В реальной усадебной практике театрализация чаще всего представляла собой комбинированную систему множественных метаморфоз. Уже упоминавшийся чернский праздник был выстроен А. А. Плещеевым как ряд последовательных волшебных превращений: стоило только имениннице приблизиться к выросшей за ночь посреди зимы роще, «роща склонилась перед ней, и обнаружился жертвенник, украшенный цветами; возле него стояла богиня, которая приветствовала Анну Ивановну поздравительными стихами. Потом богиня и жертвенник исчезли, и на месте их явился стол с роскошным завтраком» [Толычева 1877: 367]. После завтрака хозяин привел жену и гостей «к канавке, за которой возвышалась стена. Вход в ворота был загорожен огромной женской статуей, сделанной из дерева. “Madame Gigogne? Voulez-vous nous laisser passer?” (“Мадам Жигонь, позволите ли нам войти?” – О.К.) – закричал хозяин. Но негостеприимная madame Gigogne размахивала руками вправо и влево и кивала грозно головой» [Толычева 1877: 367]. Мадам Жигонь – персонаж ярмарочного французского театра – языческий символ плодородия, которую заклинает (по-французски) внезапно появившийся монах: «Побежденная madame Gigogne упала во весь рост через канаву, и спина ее образовала мост. Со своей стороны монах превратился в рыцаря и приглашал гостей войти. Когда они перешагнули за ворота, целый город представился их взорам. Тут возвышались башни, палатки, беседки, качели. Между ними стояли фокусники со своими снарядами и сновали колдуньи, которые предсказывали каждому его будущность. Под звуки военной музыки маневрировал полк солдат, на их знаменах и киверах стояла буква “Н”, так как Плещеев звал жену свою Ниной» [Толычева 1877: 367].

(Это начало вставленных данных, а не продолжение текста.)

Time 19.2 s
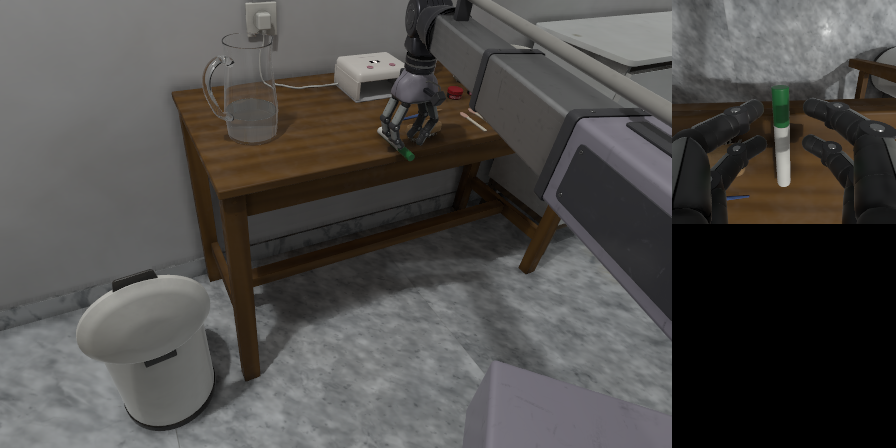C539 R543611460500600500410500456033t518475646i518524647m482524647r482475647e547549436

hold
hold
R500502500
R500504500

Представление об усадьбе как нерукотворном «пространстве чудес», нуждающемся в метаморфозах (театрально-игровом способе проявления его «зачарованности» и «волшебства»), начнет разрушаться к середине 1810-х гг. За два последующих десятилетия возникнет иная система представлений об усадебном пространстве, исключающая его фантастическую и ирреальную природу и основанная не на волшебном превращении, но на преображении как результате осознанной и последовательной человеческой деятельности.